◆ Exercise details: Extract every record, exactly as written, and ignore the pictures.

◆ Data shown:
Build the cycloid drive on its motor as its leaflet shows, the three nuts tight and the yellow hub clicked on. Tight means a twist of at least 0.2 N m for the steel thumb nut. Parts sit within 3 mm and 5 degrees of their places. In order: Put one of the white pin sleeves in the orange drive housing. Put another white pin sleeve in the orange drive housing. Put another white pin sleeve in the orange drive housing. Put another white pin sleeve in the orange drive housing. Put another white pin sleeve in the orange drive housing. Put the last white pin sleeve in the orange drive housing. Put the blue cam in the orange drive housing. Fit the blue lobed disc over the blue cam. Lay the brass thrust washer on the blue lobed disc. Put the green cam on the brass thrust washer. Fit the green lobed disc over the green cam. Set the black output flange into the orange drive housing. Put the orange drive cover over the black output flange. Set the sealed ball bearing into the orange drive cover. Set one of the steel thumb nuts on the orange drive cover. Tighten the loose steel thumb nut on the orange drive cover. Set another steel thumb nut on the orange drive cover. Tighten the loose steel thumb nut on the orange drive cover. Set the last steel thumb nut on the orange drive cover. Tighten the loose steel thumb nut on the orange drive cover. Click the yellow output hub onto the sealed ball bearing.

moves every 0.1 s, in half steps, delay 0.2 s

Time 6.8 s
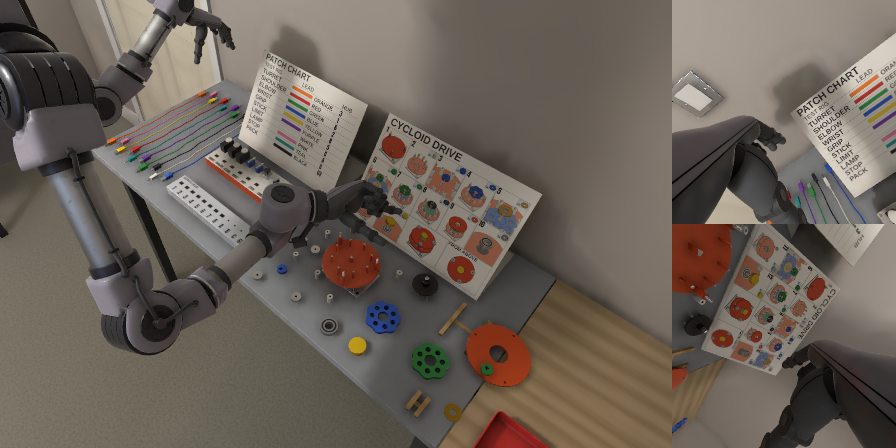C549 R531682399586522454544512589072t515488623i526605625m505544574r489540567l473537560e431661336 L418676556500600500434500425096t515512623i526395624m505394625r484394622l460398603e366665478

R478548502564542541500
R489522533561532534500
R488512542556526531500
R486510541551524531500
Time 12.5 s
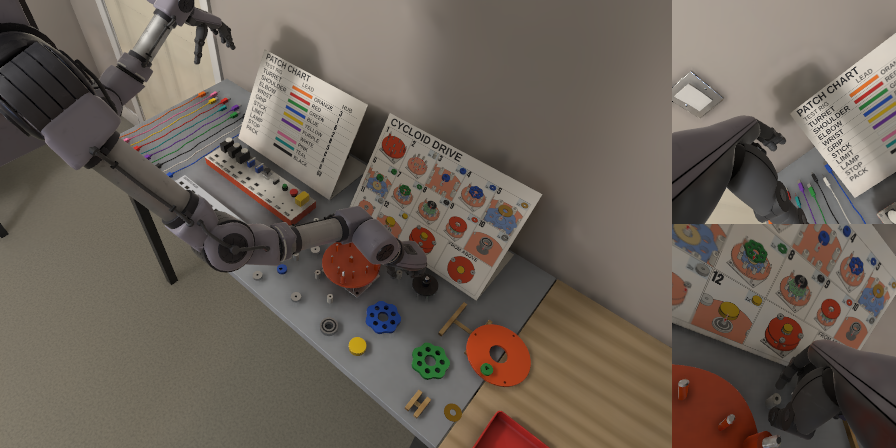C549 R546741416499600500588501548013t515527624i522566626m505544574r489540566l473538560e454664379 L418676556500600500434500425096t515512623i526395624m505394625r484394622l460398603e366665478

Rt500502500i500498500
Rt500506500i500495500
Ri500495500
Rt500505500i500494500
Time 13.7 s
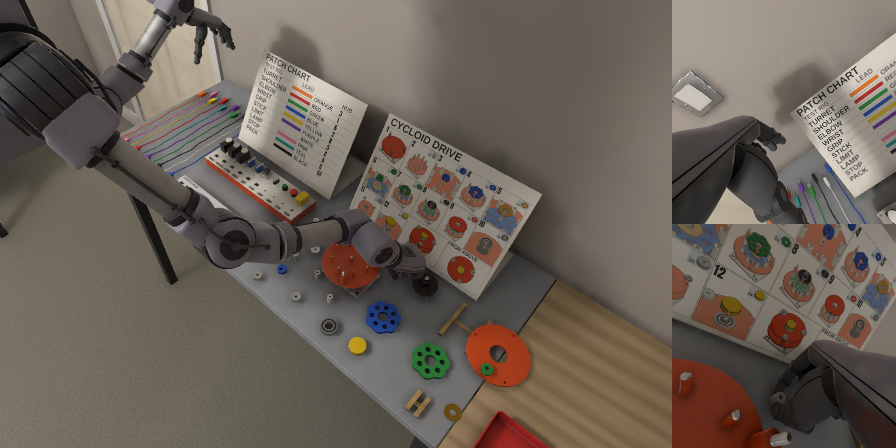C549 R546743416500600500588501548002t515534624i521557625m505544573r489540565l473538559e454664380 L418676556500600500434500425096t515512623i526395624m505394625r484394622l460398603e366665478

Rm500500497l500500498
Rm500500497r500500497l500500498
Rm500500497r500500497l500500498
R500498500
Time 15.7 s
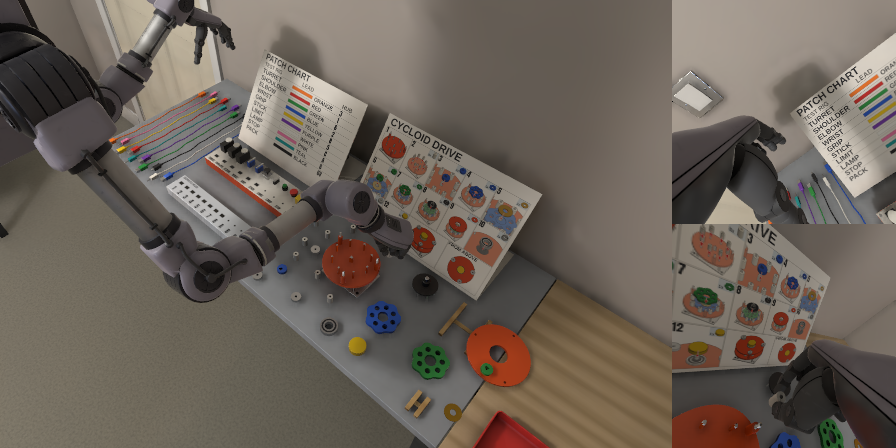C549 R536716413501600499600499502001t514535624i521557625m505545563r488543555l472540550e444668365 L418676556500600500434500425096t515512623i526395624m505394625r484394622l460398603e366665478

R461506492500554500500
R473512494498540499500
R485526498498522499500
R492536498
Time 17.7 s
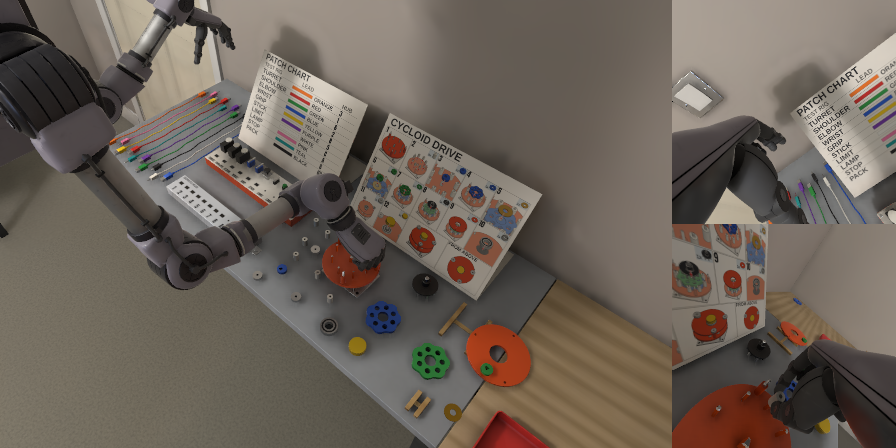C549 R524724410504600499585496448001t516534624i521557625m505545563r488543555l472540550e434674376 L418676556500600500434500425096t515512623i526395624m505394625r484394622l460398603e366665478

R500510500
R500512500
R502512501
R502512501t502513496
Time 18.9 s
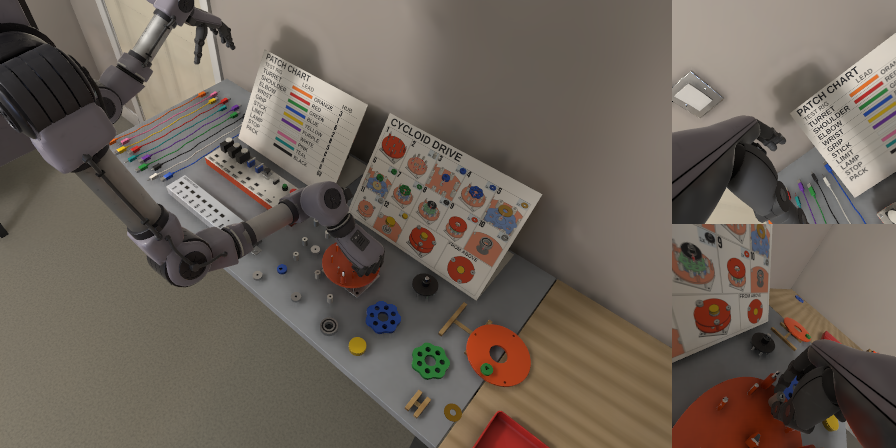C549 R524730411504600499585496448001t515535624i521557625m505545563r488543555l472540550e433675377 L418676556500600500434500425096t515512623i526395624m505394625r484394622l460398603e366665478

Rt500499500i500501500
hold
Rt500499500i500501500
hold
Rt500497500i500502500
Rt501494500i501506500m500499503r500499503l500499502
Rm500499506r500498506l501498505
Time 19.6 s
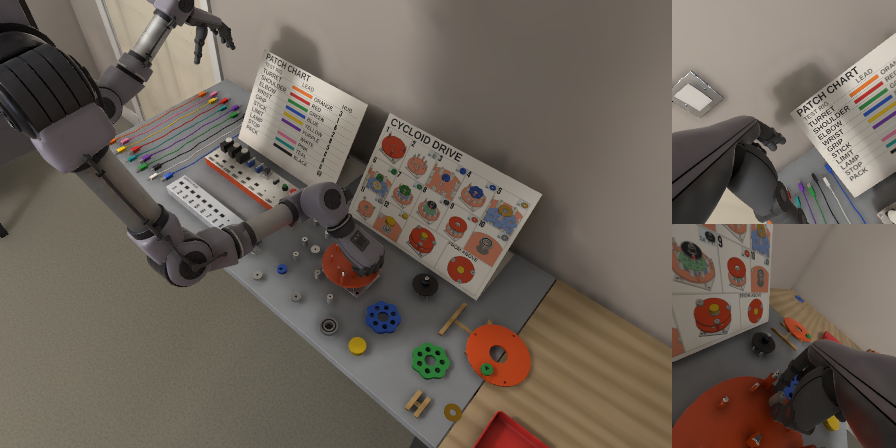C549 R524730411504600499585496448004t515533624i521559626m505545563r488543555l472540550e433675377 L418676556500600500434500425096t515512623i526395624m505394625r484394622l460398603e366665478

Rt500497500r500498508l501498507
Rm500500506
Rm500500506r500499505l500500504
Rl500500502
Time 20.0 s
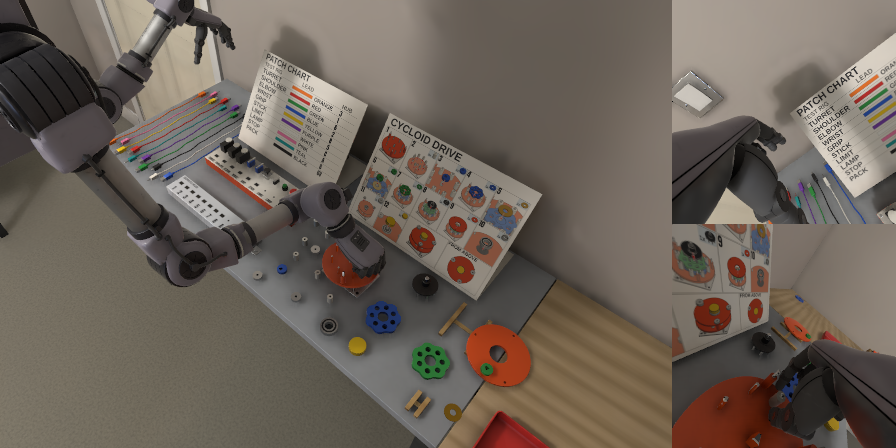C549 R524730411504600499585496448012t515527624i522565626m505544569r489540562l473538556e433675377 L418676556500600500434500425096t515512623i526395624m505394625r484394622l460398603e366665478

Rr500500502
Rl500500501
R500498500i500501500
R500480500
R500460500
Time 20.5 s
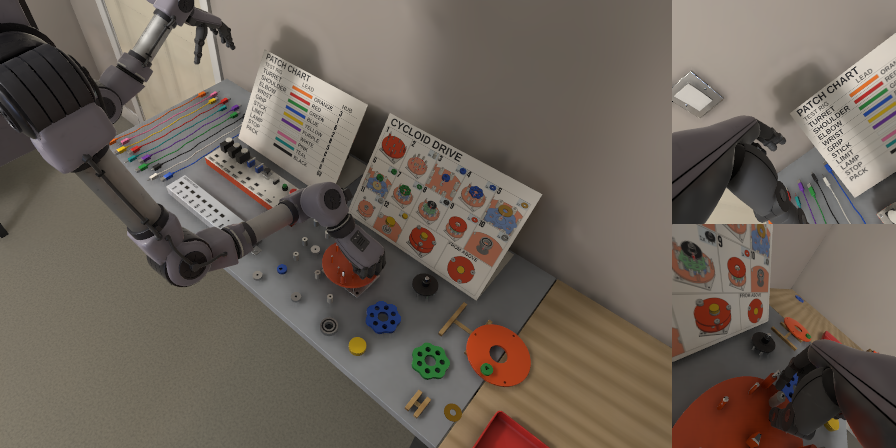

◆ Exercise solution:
Build the cycloid drive on its motor as its leaflet shows, the three nuts tight and the yellow hub clicked on. Tight means a twist of at least 0.2 N m for the steel thumb nut. Parts sit within 3 mm and 5 degrees of their places. In order: Put one of the white pin sleeves in the orange drive housing. Put another white pin sleeve in the orange drive housing. Put another white pin sleeve in the orange drive housing. Put another white pin sleeve in the orange drive housing. Put another white pin sleeve in the orange drive housing. Put the last white pin sleeve in the orange drive housing. Put the blue cam in the orange drive housing. Fit the blue lobed disc over the blue cam. Lay the brass thrust washer on the blue lobed disc. Put the green cam on the brass thrust washer. Fit the green lobed disc over the green cam. Set the black output flange into the orange drive housing. Put the orange drive cover over the black output flange. Set the sealed ball bearing into the orange drive cover. Set one of the steel thumb nuts on the orange drive cover. Tighten the loose steel thumb nut on the orange drive cover. Set another steel thumb nut on the orange drive cover. Tighten the loose steel thumb nut on the orange drive cover. Set the last steel thumb nut on the orange drive cover. Tighten the loose steel thumb nut on the orange drive cover. Click the yellow output hub onto the sealed ball bearing.

moves every 0.1 s, in half steps, delay 0.2 s

Time 6.8 s
C549 R531682399586522454544512589072t515488623i526605625m505544574r489540567l473537560e431661336 L418676556500600500434500425096t515512623i526395624m505394625r484394622l460398603e366665478

R478548502564542541500
R489522533561532534500
R488512542556526531500
R486510541551524531500
Time 12.5 s
C549 R546741416499600500588501548013t515527624i522566626m505544574r489540566l473538560e454664379 L418676556500600500434500425096t515512623i526395624m505394625r484394622l460398603e366665478

Rt500502500i500498500
Rt500506500i500495500
Ri500495500
Rt500505500i500494500
Time 13.7 s
C549 R546743416500600500588501548002t515534624i521557625m505544573r489540565l473538559e454664380 L418676556500600500434500425096t515512623i526395624m505394625r484394622l460398603e366665478

Rm500500497l500500498
Rm500500497r500500497l500500498
Rm500500497r500500497l500500498
R500498500
Time 15.7 s
C549 R536716413501600499600499502001t514535624i521557625m505545563r488543555l472540550e444668365 L418676556500600500434500425096t515512623i526395624m505394625r484394622l460398603e366665478

R461506492500554500500
R473512494498540499500
R485526498498522499500
R492536498
Time 17.7 s
C549 R524724410504600499585496448001t516534624i521557625m505545563r488543555l472540550e434674376 L418676556500600500434500425096t515512623i526395624m505394625r484394622l460398603e366665478

R500510500
R500512500
R502512501
R502512501t502513496
Time 18.9 s
C549 R524730411504600499585496448001t515535624i521557625m505545563r488543555l472540550e433675377 L418676556500600500434500425096t515512623i526395624m505394625r484394622l460398603e366665478

Rt500499500i500501500
hold
Rt500499500i500501500
hold
Rt500497500i500502500
Rt501494500i501506500m500499503r500499503l500499502
Rm500499506r500498506l501498505
Time 19.6 s
C549 R524730411504600499585496448004t515533624i521559626m505545563r488543555l472540550e433675377 L418676556500600500434500425096t515512623i526395624m505394625r484394622l460398603e366665478

Rt500497500r500498508l501498507
Rm500500506
Rm500500506r500499505l500500504
Rl500500502
Time 20.0 s
C549 R524730411504600499585496448012t515527624i522565626m505544569r489540562l473538556e433675377 L418676556500600500434500425096t515512623i526395624m505394625r484394622l460398603e366665478

Rr500500502
Rl500500501
R500498500i500501500
R500480500
R500460500
Time 20.5 s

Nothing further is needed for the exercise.